Until 1982, the stable that you are in now did not belong to the Museum, but to the house next door. Long ago, the two houses which are now numbered no.18 and 18a Etnam Street were one house; 18a was the coach house for the bigger no. 18. On the plan you can see Etnam Street running across the top. The biggest Museum building is coloured blue. It lies within the original long narrow burgage plot, which has been filled with smaller houses since it was laid out by the monks 800 years ago. The pink and yellow buildings are clearly in the next door plot. When it was first built, the occupants of no.18 were wealthy enough to own several horses and a carriage. The horses were kept in the stable, (the upper rectangle marked yellow) and the carriage probably in the white space marked ‘18a’ nearer to the street. When you leave the Museum, look for the large double door next to the Museum through which the carriage would have been driven.

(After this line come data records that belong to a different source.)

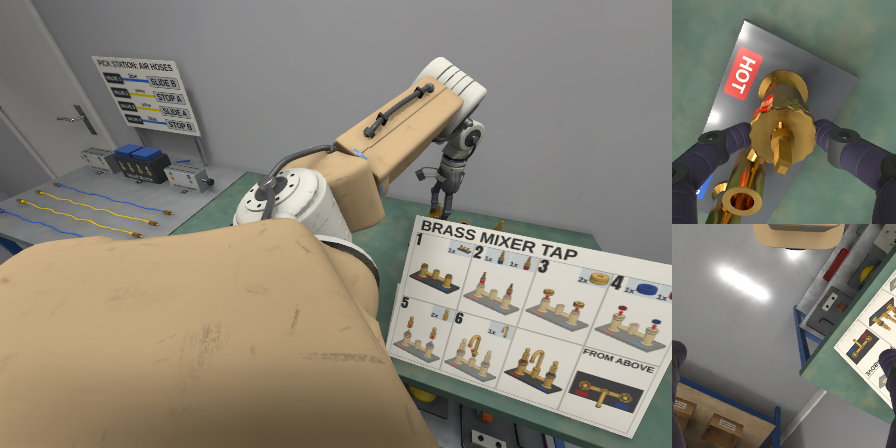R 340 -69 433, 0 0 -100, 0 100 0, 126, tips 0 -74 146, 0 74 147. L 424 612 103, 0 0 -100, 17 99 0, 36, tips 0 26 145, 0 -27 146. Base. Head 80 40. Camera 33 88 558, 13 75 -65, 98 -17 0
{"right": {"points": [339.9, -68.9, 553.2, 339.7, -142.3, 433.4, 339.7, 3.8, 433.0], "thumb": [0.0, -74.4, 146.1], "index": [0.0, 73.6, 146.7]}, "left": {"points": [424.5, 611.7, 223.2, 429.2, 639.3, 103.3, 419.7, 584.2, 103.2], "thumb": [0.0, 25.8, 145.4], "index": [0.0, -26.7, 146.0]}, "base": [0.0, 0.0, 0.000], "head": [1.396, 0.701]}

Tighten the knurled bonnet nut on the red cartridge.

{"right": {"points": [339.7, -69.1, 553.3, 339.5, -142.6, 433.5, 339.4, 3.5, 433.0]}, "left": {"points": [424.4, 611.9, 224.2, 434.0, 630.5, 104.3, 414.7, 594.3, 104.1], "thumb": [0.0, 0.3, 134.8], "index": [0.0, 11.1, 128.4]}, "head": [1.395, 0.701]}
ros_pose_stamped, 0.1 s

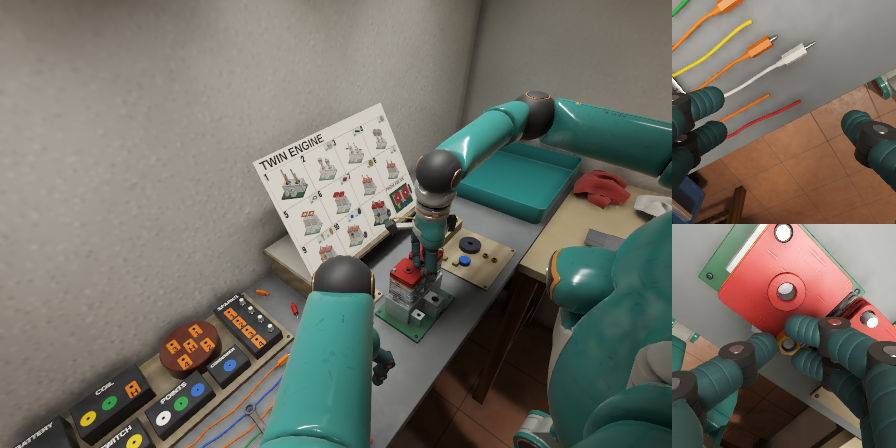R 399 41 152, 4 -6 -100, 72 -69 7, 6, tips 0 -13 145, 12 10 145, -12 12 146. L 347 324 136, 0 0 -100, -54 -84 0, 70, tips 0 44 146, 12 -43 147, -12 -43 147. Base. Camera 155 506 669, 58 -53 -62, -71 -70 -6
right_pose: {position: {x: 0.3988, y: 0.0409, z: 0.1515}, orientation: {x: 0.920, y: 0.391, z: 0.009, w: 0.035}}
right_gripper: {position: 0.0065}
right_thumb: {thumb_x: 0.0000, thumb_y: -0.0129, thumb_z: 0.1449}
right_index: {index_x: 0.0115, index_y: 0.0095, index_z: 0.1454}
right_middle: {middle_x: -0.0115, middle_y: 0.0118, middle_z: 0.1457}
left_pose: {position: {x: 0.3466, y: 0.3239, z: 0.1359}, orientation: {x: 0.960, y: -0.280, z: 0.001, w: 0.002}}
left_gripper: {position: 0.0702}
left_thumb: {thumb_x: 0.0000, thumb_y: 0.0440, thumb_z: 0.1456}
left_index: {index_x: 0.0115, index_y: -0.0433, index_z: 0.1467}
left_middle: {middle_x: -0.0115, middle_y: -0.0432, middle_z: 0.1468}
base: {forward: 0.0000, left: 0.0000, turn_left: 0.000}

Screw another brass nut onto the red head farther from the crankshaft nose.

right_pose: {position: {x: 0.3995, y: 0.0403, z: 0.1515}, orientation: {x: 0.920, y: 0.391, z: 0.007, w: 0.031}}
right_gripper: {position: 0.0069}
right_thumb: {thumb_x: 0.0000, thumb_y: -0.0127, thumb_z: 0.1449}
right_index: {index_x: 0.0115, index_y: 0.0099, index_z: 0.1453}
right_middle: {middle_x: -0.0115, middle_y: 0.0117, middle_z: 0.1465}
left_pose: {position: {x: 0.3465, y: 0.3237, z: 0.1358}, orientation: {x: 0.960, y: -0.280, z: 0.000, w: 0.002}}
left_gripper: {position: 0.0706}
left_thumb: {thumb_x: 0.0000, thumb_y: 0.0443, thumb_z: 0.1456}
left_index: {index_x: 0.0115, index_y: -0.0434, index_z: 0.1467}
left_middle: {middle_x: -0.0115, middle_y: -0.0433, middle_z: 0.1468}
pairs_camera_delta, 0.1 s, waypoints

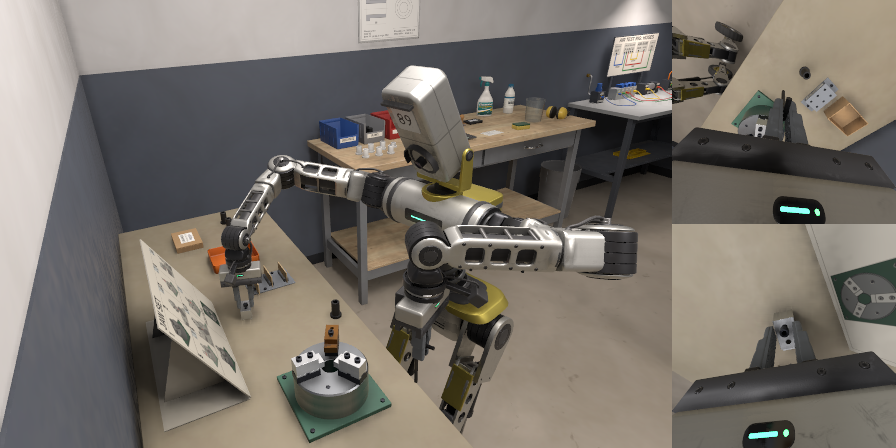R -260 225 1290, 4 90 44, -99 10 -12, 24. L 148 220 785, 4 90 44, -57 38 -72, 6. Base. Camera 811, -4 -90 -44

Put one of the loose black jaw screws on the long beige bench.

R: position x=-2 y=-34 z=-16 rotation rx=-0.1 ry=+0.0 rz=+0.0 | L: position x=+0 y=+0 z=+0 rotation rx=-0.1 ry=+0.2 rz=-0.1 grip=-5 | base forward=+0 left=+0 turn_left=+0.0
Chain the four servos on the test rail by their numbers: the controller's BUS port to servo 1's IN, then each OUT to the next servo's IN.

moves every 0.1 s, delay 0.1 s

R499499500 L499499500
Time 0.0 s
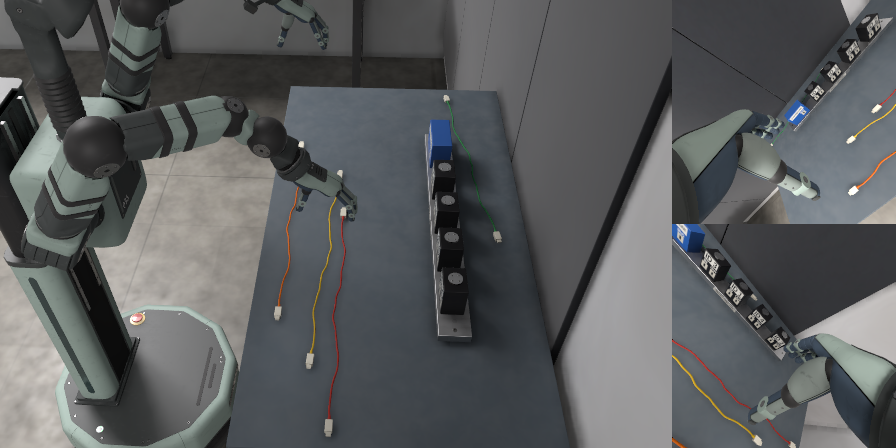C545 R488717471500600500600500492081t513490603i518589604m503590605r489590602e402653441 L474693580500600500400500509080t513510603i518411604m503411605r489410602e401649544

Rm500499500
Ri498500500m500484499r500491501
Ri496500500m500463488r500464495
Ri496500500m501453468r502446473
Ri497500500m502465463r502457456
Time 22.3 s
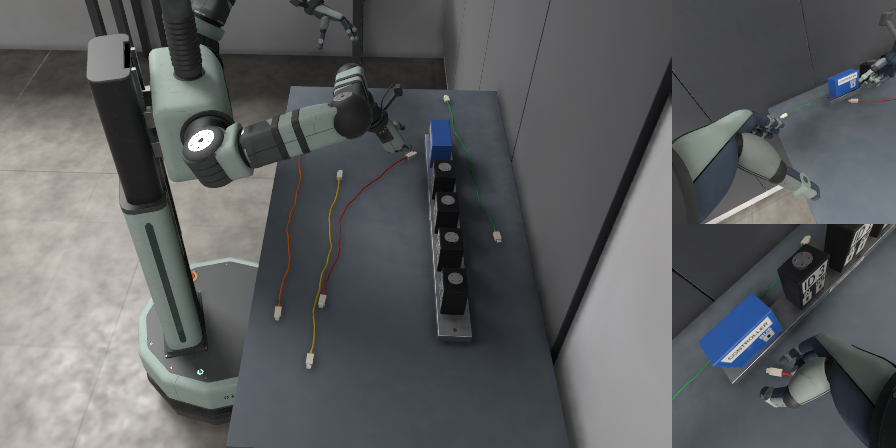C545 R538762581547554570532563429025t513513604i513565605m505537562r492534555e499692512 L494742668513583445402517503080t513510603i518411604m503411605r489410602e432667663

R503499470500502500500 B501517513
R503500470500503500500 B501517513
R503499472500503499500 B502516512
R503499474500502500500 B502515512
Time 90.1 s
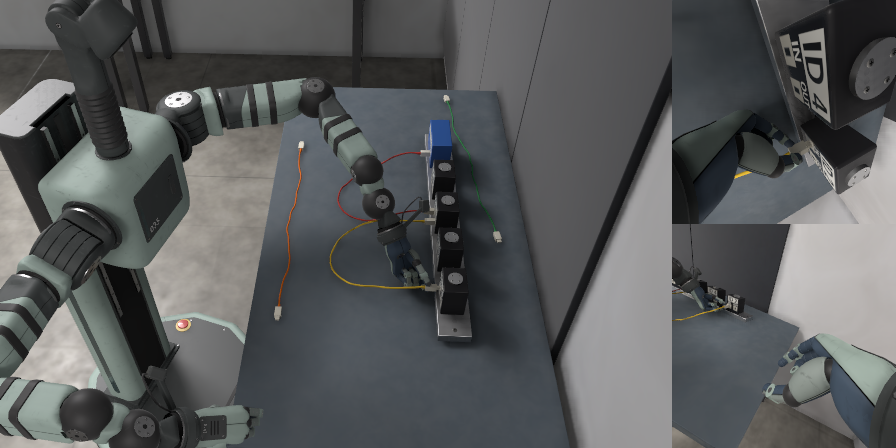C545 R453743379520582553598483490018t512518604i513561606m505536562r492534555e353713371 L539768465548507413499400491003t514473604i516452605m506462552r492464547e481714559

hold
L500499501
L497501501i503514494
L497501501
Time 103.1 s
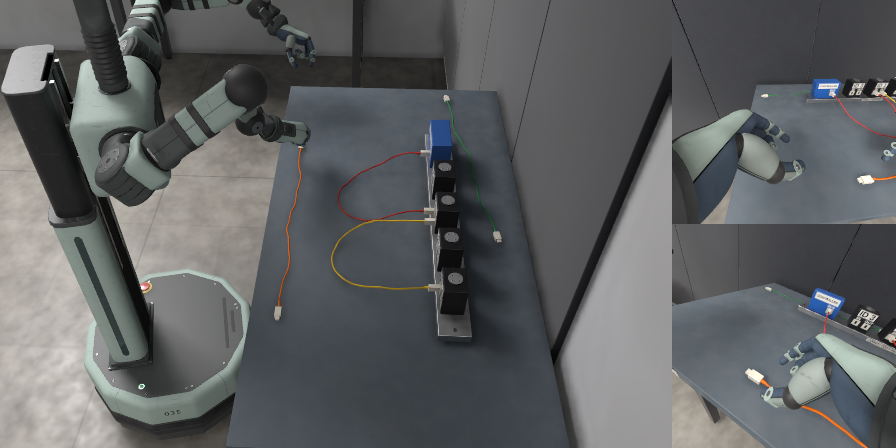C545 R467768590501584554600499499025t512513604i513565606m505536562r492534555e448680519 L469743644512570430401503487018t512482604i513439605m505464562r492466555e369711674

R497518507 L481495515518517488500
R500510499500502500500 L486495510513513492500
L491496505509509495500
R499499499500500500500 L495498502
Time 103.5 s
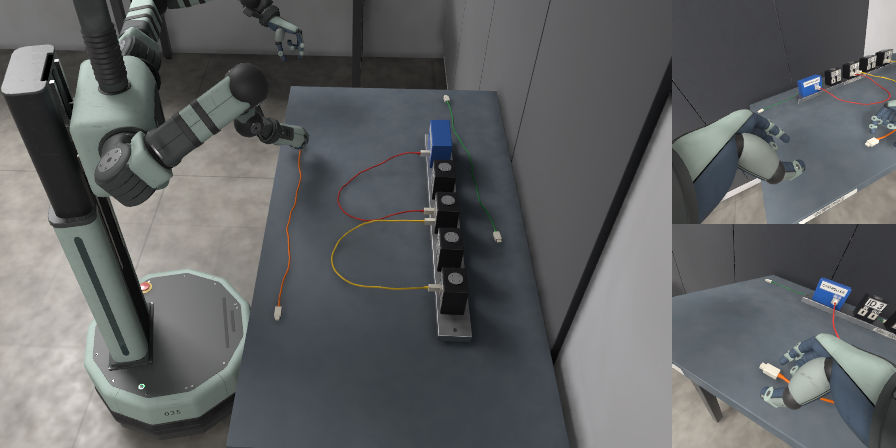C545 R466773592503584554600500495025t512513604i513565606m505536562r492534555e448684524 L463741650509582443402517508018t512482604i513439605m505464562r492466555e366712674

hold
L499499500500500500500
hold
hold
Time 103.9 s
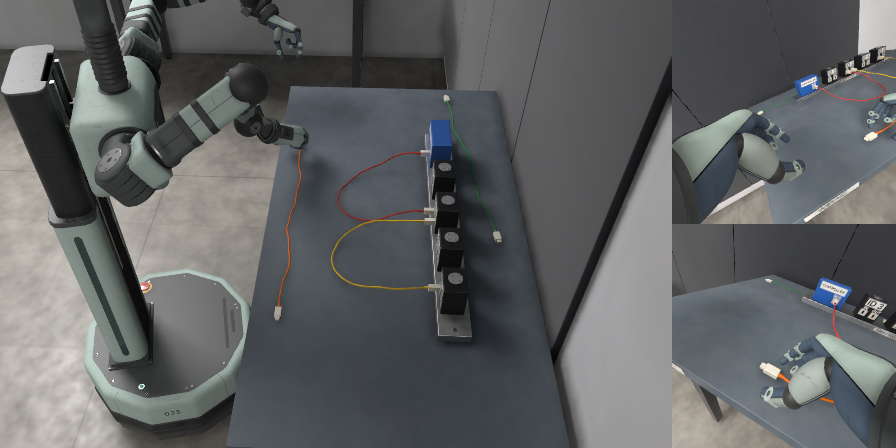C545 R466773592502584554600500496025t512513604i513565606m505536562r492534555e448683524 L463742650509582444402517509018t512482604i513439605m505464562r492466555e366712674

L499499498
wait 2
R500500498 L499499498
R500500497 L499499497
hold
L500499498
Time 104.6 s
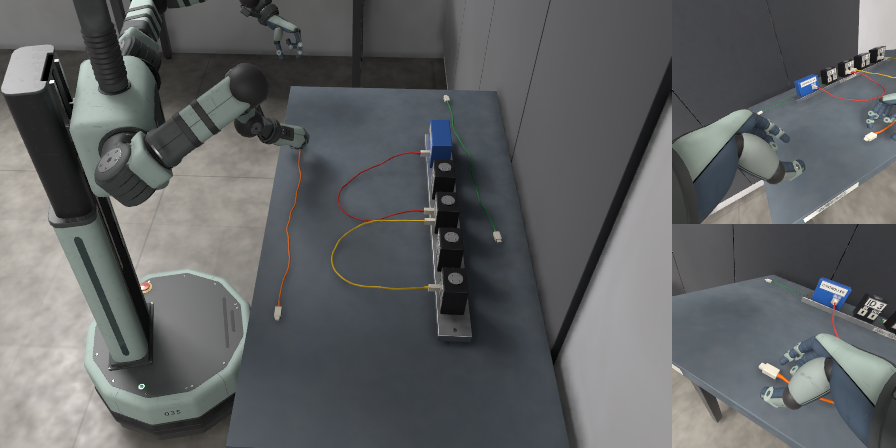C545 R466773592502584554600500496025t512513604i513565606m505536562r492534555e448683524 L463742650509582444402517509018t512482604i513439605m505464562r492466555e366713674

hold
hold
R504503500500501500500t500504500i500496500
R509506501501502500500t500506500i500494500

When the Museum bought the stable in 1982, all the original stalls were still in place.
Until the early 20th century, horses featured large in the life of the town. They were used for all sorts of different purposes, reflected in these photos.
A very large working farm horse, used for ploughing, drawing carts & other heavy tasks.
They’d got 4 big cart horses like. … Of course I was only just turned 14 like, and to gear them up, putting gears on them, used to be a pretty big job for me. Putting the big collar on was pretty hard like, I had to get up in the boosey [manger] to do that. And then after I’d put the cart saddle and all, the bridle on. … I used to take the horse round to where the cart was. I can remember this one day I backed him into the cart, the horse, I lifted the shares up and [went] underneath his head to throw the back chain over, the cart like, when I was doing that, he bit me on the arm. My brother, Charlie, he worked there a bit. He was better than me with the horses. He could gear it up like in the stables and he’d tell the horse what to do, you know. He could back it into the cart and he wouldn’t put his hand on the horse. He’d just tell him like.
Arthur Evans
However, it was even more exciting when the road repair gang came along the road while the big horses were outside the blacksmiths shop. This gang centred on a huge steam roller that clanked along at about two miles per hour with bursts of steam and a piercing whistle, whilst smelling strongly of coal and sweet smelling tar. Behind the steam roller and pulled in train by it was a cart filled with coal for the boilers, another filled with water and another filled with chippings and tar for repairing the roads, whilst behind that came the caravan home of the driver. He was a little red-faced man dressed in greasy black overalls and a greasy black cap and we envied the life of romance he led when travelling the open roads. Just passing the horses by with his steam roller was trouble enough as they would fret and rear with fear, but when the little man stopped his train at the Bowling Green Pub for a quick pint of cider the prolonged hissing of steam and shrilling of the whistle would send the horses mad with fear, then their handlers would have the greatest difficulty controlling them. My, we did find it fun to watch!
Roy Gough
My mother used to have the pony and trap from next door to drive into town, and take her butter and eggs and things like that. And sometimes we would be lucky enough to go. I know one day I followed mother … oh, a quarter of the way into Leominster. In the end she gave in and let me ride. Another pleasure to remember, if we were fortunate enough to be taken to town on market day with mother driving Miss Proudman’s pony and trap or later on the local buses, would be a visit to ‘Pewtress Tea Rooms’ in Broad Street for a cup of tea and a Chelsea Bun. That was a big thing.